The overall detectability rates of the rotavirus genotypes by AFIAS are presented in Table 4. The following genotypes were detected: G1P[8], G2P[4], G3P[8], G4P[6], G4P[8], G8P[4], G8P[8], G9P[4], G9P[8], GxP[4], and GxP[8]. One sample of G1P[8] was not detected by the AFIAS rotavirus assay; this sample had a low OD (0.507) in ELISA and was also not detected by ICA.
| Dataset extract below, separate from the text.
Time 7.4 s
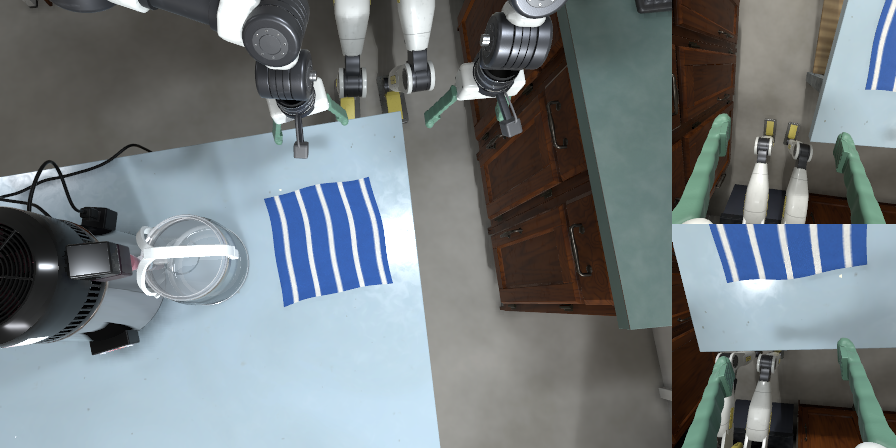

The repeatability and reproducibility of AFIAS are shown in Table 5. All measurements for rotavirus-negative samples showed negative results. The within-run CVs for rotavirus weak-positive and positive samples were both 3.6%. The between-day CVs for weak-positive and positive samples were 3.6 and 3.9%, and between-lot CVs were 3.9 and 4.7%, respectively.

To determine the LLOD, 2-fold serial dilutions of the rotavirus G1P[8] (8.81×10⁶ copies/mL) and G4P[6] culture supernatants were used. For the G1P[8] genotype, all 20 replicates of the 1:128-diluted sample (6.88×10⁴ copies/mL) were positive, while all 20 replicates of the 1:256-diluted samples tested negative by AFIAS (Table 6). Therefore, the LLOD of AFIAS was 6.88×10⁴ copies/mL for the G1P[8] type. The concentration of the G4P[6] culture supernatant was not measured. Comparison of the LLOD among AFIAS, ICA, and ELISA showed that AFIAS was eight times more sensitive than the ICA, and its sensitivity was similar to that of ELISA for detecting the G1P[8] genotype. Moreover, the sensitivity of AFIAS was four times that of ICA and ELISA for detecting the G4P[6] genotype.

Negative signals were obtained for all 16 viruses, 28 bacteria, two fungi, and other chemicals assayed, demonstrating no cross-reactivity or interference in AFIAS (Table 1).